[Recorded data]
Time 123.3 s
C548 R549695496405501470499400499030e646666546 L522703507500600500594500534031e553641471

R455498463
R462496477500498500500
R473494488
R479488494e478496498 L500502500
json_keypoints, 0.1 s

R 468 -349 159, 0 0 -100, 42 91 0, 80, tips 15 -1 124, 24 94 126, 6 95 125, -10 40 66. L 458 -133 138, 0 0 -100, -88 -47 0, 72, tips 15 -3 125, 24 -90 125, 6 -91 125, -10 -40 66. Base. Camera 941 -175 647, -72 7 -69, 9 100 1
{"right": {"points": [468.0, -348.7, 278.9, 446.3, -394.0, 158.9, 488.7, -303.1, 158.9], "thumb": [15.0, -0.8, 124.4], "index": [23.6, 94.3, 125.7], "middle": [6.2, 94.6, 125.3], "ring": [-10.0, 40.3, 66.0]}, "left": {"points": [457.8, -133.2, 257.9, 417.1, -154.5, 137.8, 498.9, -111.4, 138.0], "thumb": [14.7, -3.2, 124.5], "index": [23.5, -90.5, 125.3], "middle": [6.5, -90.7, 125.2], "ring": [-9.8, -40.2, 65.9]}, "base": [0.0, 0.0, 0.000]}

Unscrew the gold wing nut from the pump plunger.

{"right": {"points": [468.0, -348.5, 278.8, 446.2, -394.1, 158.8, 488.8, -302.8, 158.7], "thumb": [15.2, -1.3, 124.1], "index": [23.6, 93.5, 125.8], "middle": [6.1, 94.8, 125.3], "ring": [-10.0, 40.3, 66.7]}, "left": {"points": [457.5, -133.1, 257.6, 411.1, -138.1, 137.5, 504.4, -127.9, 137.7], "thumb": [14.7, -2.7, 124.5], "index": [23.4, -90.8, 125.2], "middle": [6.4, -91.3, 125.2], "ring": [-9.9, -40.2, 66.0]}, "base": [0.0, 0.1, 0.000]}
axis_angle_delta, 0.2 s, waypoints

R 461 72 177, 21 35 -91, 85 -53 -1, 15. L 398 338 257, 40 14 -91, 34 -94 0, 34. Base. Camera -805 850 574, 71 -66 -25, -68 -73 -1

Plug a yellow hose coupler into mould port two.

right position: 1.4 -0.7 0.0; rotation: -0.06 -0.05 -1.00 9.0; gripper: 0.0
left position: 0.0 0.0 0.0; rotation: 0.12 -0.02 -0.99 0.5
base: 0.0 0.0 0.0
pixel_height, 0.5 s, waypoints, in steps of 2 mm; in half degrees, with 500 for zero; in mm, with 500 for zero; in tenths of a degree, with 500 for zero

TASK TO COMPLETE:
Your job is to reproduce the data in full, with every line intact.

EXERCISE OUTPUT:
Time 123.3 s
C548 R549695496405501470499400499030e646666546 L522703507500600500594500534031e553641471

R455498463
R462496477500498500500
R473494488
R479488494e478496498 L500502500
json_keypoints, 0.1 s

R 468 -349 159, 0 0 -100, 42 91 0, 80, tips 15 -1 124, 24 94 126, 6 95 125, -10 40 66. L 458 -133 138, 0 0 -100, -88 -47 0, 72, tips 15 -3 125, 24 -90 125, 6 -91 125, -10 -40 66. Base. Camera 941 -175 647, -72 7 -69, 9 100 1
{"right": {"points": [468.0, -348.7, 278.9, 446.3, -394.0, 158.9, 488.7, -303.1, 158.9], "thumb": [15.0, -0.8, 124.4], "index": [23.6, 94.3, 125.7], "middle": [6.2, 94.6, 125.3], "ring": [-10.0, 40.3, 66.0]}, "left": {"points": [457.8, -133.2, 257.9, 417.1, -154.5, 137.8, 498.9, -111.4, 138.0], "thumb": [14.7, -3.2, 124.5], "index": [23.5, -90.5, 125.3], "middle": [6.5, -90.7, 125.2], "ring": [-9.8, -40.2, 65.9]}, "base": [0.0, 0.0, 0.000]}

Unscrew the gold wing nut from the pump plunger.

{"right": {"points": [468.0, -348.5, 278.8, 446.2, -394.1, 158.8, 488.8, -302.8, 158.7], "thumb": [15.2, -1.3, 124.1], "index": [23.6, 93.5, 125.8], "middle": [6.1, 94.8, 125.3], "ring": [-10.0, 40.3, 66.7]}, "left": {"points": [457.5, -133.1, 257.6, 411.1, -138.1, 137.5, 504.4, -127.9, 137.7], "thumb": [14.7, -2.7, 124.5], "index": [23.4, -90.8, 125.2], "middle": [6.4, -91.3, 125.2], "ring": [-9.9, -40.2, 66.0]}, "base": [0.0, 0.1, 0.000]}
axis_angle_delta, 0.2 s, waypoints

R 461 72 177, 21 35 -91, 85 -53 -1, 15. L 398 338 257, 40 14 -91, 34 -94 0, 34. Base. Camera -805 850 574, 71 -66 -25, -68 -73 -1

Plug a yellow hose coupler into mould port two.

right position: 1.4 -0.7 0.0; rotation: -0.06 -0.05 -1.00 9.0; gripper: 0.0
left position: 0.0 0.0 0.0; rotation: 0.12 -0.02 -0.99 0.5
base: 0.0 0.0 0.0
pixel_height, 0.5 s, waypoints, in steps of 2 mm; in half degrees, with 500 for zero; in mm, with 500 for zero; in tenths of a degree, with 500 for zero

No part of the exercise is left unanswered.